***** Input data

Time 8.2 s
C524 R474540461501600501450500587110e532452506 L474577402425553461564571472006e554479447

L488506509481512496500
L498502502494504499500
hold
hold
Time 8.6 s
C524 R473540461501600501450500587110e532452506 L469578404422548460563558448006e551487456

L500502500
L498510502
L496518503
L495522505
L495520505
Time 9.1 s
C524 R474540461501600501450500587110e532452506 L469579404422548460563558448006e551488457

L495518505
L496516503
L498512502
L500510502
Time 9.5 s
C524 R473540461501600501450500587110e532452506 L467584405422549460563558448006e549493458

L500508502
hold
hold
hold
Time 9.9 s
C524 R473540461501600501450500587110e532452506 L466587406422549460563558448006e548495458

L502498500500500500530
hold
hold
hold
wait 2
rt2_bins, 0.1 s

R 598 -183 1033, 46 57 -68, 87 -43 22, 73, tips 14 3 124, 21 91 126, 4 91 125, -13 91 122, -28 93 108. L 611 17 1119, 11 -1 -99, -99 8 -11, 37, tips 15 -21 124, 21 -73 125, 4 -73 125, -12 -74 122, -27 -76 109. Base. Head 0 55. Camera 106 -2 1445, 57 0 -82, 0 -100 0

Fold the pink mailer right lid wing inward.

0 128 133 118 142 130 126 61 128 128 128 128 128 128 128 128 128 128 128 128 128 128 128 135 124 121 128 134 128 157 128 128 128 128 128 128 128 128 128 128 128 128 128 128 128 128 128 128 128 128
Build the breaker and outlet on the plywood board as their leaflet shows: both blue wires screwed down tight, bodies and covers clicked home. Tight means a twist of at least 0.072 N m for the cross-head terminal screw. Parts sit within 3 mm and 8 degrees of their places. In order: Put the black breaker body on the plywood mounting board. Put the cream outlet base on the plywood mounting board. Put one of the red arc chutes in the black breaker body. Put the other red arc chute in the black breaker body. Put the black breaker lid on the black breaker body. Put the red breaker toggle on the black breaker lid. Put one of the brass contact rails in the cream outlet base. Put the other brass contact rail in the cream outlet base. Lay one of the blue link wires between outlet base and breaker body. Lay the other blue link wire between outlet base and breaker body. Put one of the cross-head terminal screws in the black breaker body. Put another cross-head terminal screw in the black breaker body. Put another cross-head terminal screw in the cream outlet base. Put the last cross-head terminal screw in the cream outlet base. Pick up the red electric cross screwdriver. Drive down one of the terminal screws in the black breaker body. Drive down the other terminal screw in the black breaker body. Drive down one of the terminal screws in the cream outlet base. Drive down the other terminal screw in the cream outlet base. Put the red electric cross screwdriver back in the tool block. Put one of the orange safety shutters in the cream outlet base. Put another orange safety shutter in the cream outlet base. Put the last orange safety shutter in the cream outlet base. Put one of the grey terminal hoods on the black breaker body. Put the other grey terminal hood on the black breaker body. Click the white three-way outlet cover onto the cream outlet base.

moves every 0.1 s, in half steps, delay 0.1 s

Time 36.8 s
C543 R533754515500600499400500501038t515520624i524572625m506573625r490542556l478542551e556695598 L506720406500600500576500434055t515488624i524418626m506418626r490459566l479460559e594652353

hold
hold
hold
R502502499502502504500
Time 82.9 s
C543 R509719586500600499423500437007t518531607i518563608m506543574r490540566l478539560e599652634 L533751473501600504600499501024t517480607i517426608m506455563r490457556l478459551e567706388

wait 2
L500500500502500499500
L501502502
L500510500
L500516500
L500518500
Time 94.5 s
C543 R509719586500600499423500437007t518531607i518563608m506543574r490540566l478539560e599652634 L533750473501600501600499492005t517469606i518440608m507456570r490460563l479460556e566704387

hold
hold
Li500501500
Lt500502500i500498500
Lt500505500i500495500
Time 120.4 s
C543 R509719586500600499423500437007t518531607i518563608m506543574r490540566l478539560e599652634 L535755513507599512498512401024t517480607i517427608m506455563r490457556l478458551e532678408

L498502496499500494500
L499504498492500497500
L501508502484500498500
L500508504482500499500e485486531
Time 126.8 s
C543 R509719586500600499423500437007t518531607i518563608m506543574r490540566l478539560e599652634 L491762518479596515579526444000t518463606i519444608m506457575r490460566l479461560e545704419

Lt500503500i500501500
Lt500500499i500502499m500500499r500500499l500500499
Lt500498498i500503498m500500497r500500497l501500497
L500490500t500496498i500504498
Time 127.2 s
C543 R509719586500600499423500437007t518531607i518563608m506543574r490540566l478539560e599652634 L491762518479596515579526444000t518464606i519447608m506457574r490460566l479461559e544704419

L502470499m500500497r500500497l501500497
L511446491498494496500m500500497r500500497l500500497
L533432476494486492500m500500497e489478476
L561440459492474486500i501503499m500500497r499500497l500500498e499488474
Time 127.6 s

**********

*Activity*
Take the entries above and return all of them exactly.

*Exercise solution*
Time 8.2 s
C524 R474540461501600501450500587110e532452506 L474577402425553461564571472006e554479447

L488506509481512496500
L498502502494504499500
hold
hold
Time 8.6 s
C524 R473540461501600501450500587110e532452506 L469578404422548460563558448006e551487456

L500502500
L498510502
L496518503
L495522505
L495520505
Time 9.1 s
C524 R474540461501600501450500587110e532452506 L469579404422548460563558448006e551488457

L495518505
L496516503
L498512502
L500510502
Time 9.5 s
C524 R473540461501600501450500587110e532452506 L467584405422549460563558448006e549493458

L500508502
hold
hold
hold
Time 9.9 s
C524 R473540461501600501450500587110e532452506 L466587406422549460563558448006e548495458

L502498500500500500530
hold
hold
hold
wait 2
rt2_bins, 0.1 s

R 598 -183 1033, 46 57 -68, 87 -43 22, 73, tips 14 3 124, 21 91 126, 4 91 125, -13 91 122, -28 93 108. L 611 17 1119, 11 -1 -99, -99 8 -11, 37, tips 15 -21 124, 21 -73 125, 4 -73 125, -12 -74 122, -27 -76 109. Base. Head 0 55. Camera 106 -2 1445, 57 0 -82, 0 -100 0

Fold the pink mailer right lid wing inward.

0 128 133 118 142 130 126 61 128 128 128 128 128 128 128 128 128 128 128 128 128 128 128 135 124 121 128 134 128 157 128 128 128 128 128 128 128 128 128 128 128 128 128 128 128 128 128 128 128 128
Build the breaker and outlet on the plywood board as their leaflet shows: both blue wires screwed down tight, bodies and covers clicked home. Tight means a twist of at least 0.072 N m for the cross-head terminal screw. Parts sit within 3 mm and 8 degrees of their places. In order: Put the black breaker body on the plywood mounting board. Put the cream outlet base on the plywood mounting board. Put one of the red arc chutes in the black breaker body. Put the other red arc chute in the black breaker body. Put the black breaker lid on the black breaker body. Put the red breaker toggle on the black breaker lid. Put one of the brass contact rails in the cream outlet base. Put the other brass contact rail in the cream outlet base. Lay one of the blue link wires between outlet base and breaker body. Lay the other blue link wire between outlet base and breaker body. Put one of the cross-head terminal screws in the black breaker body. Put another cross-head terminal screw in the black breaker body. Put another cross-head terminal screw in the cream outlet base. Put the last cross-head terminal screw in the cream outlet base. Pick up the red electric cross screwdriver. Drive down one of the terminal screws in the black breaker body. Drive down the other terminal screw in the black breaker body. Drive down one of the terminal screws in the cream outlet base. Drive down the other terminal screw in the cream outlet base. Put the red electric cross screwdriver back in the tool block. Put one of the orange safety shutters in the cream outlet base. Put another orange safety shutter in the cream outlet base. Put the last orange safety shutter in the cream outlet base. Put one of the grey terminal hoods on the black breaker body. Put the other grey terminal hood on the black breaker body. Click the white three-way outlet cover onto the cream outlet base.

moves every 0.1 s, in half steps, delay 0.1 s

Time 36.8 s
C543 R533754515500600499400500501038t515520624i524572625m506573625r490542556l478542551e556695598 L506720406500600500576500434055t515488624i524418626m506418626r490459566l479460559e594652353

hold
hold
hold
R502502499502502504500
Time 82.9 s
C543 R509719586500600499423500437007t518531607i518563608m506543574r490540566l478539560e599652634 L533751473501600504600499501024t517480607i517426608m506455563r490457556l478459551e567706388

wait 2
L500500500502500499500
L501502502
L500510500
L500516500
L500518500
Time 94.5 s
C543 R509719586500600499423500437007t518531607i518563608m506543574r490540566l478539560e599652634 L533750473501600501600499492005t517469606i518440608m507456570r490460563l479460556e566704387

hold
hold
Li500501500
Lt500502500i500498500
Lt500505500i500495500
Time 120.4 s
C543 R509719586500600499423500437007t518531607i518563608m506543574r490540566l478539560e599652634 L535755513507599512498512401024t517480607i517427608m506455563r490457556l478458551e532678408

L498502496499500494500
L499504498492500497500
L501508502484500498500
L500508504482500499500e485486531
Time 126.8 s
C543 R509719586500600499423500437007t518531607i518563608m506543574r490540566l478539560e599652634 L491762518479596515579526444000t518463606i519444608m506457575r490460566l479461560e545704419

Lt500503500i500501500
Lt500500499i500502499m500500499r500500499l500500499
Lt500498498i500503498m500500497r500500497l501500497
L500490500t500496498i500504498
Time 127.2 s
C543 R509719586500600499423500437007t518531607i518563608m506543574r490540566l478539560e599652634 L491762518479596515579526444000t518464606i519447608m506457574r490460566l479461559e544704419

L502470499m500500497r500500497l501500497
L511446491498494496500m500500497r500500497l500500497
L533432476494486492500m500500497e489478476
L561440459492474486500i501503499m500500497r499500497l500500498e499488474
Time 127.6 s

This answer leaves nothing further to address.